This paper proposes a progressive sparse representation-based classification algorithm using local discrete cosine transform (DCT) evaluation to perform face recognition. Specifically, the sum of the contributions of all training samples of each subject is first taken as the contribution of this subject, then the redundant subject with the smallest contribution to the test sample is iteratively eliminated. Second, the progressive method aims at representing the test sample as a linear combination of all the remaining training samples, by which the representation capability of each training sample is exploited to determine the optimal “nearest neighbors” for the test sample. Third, the transformed DCT evaluation is constructed to measure the similarity between the test sample and each local training sample using cosine distance metrics in the DCT domain. The final goal of the proposed method is to determine an optimal weighted sum of nearest neighbors that are obtained under the local correlative degree evaluation, which is approximately equal to the test sample, and we can use this weighted linear combination to perform robust classification. Experimental results conducted on the ORL database of faces (created by the Olivetti Research Laboratory in Cambridge), the FERET face database (managed by the Defense Advanced Research Projects Agency and the National Institute of Standards and Technology), AR face database (created by Aleix Martinez and Robert Benavente in the Computer Vision Center at U.A.B), and USPS handwritten digit database (gathered at the Center of Excellence in Document Analysis and Recognition at SUNY Buffalo) demonstrate the effectiveness of the proposed method.

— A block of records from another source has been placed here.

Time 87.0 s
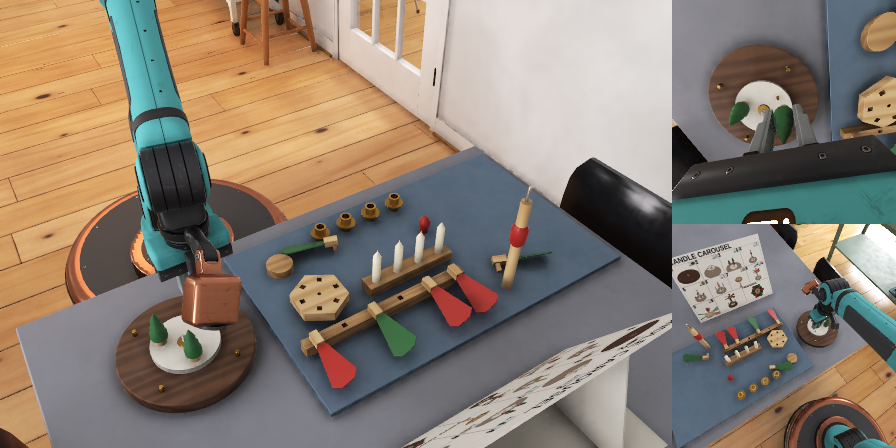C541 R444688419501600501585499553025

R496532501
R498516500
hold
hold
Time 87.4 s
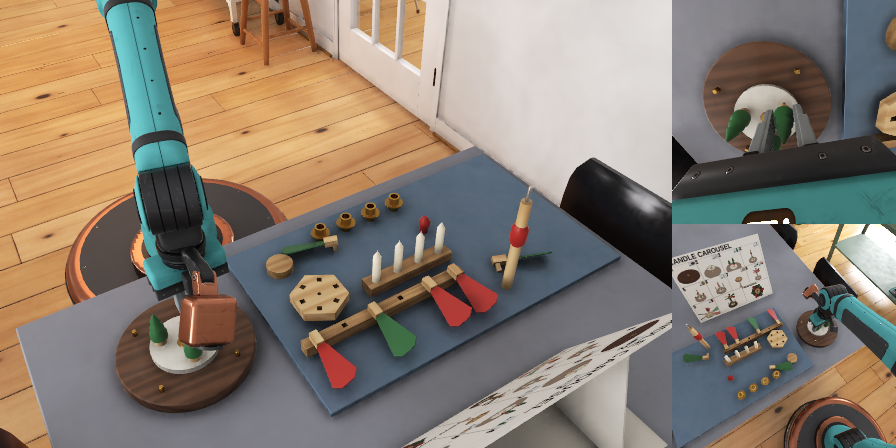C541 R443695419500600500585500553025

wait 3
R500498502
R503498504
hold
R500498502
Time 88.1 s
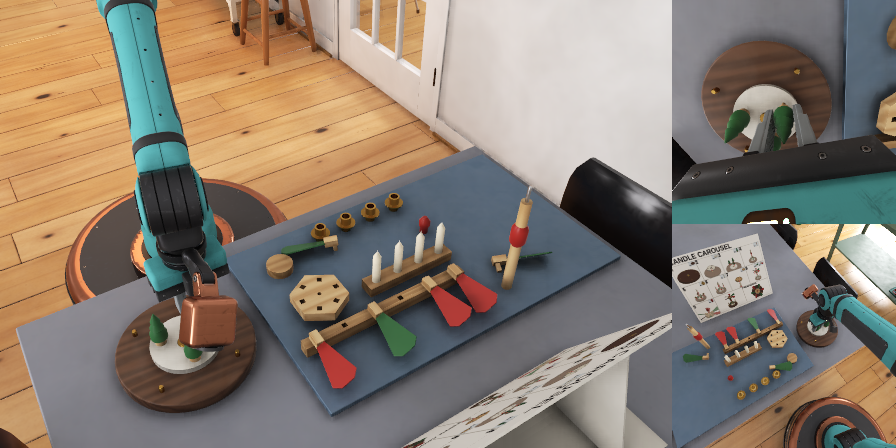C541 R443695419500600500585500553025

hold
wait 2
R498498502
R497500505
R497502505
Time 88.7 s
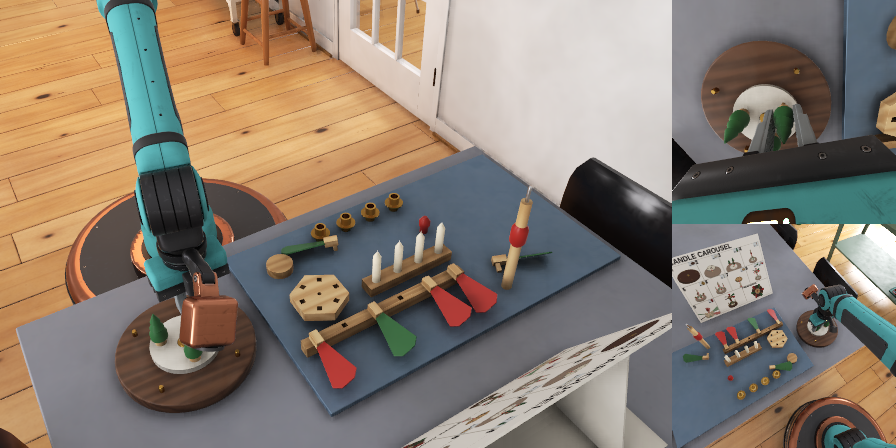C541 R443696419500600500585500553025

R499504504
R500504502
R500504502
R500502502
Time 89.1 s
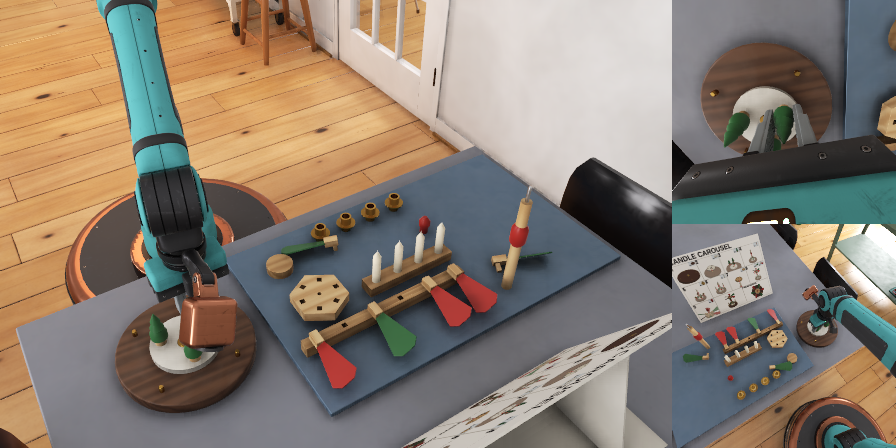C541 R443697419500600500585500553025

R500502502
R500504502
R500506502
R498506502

机译:本文提出了一种基于局部稀疏表示的渐进稀疏分类算法,该算法利用局部离散余弦变换(DCT)评估进行人脸识别。具体地,首先将每个受试者的所有训练样本的贡献之和作为该受试者的贡献,然后迭代地消除对测试样本的贡献最小的冗余受试者。其次,渐进方法旨在将测试样本表示为所有其余训练样本的线性组合,从而利用每个训练样本的表示能力来确定测试样本的最佳“最近邻居”。第三,构造转换后的DCT评估,以使用DCT域中的余弦距离度量来测量测试样本与每个本地训练样本之间的相似性。所提出方法的最终目标是确定在局部相关度评估下获得的最接近邻居的最佳加权总和,该加权总和大约等于测试样本,并且我们可以使用此加权线性组合执行鲁棒分类。在ORL人脸数据库(由剑桥的Olivetti研究实验室创建),FERET人脸数据库(由国防高级研究计划局和美国国家标准与技术研究院管理),AR人脸数据库(由Aleix创建)上进行的实验结果UAB的计算机视觉中心的Martinez和Robert Benavente)以及USPS手写数字数据库(在SUNY Buffalo的文档分析和识别卓越中心收集)证明了该方法的有效性。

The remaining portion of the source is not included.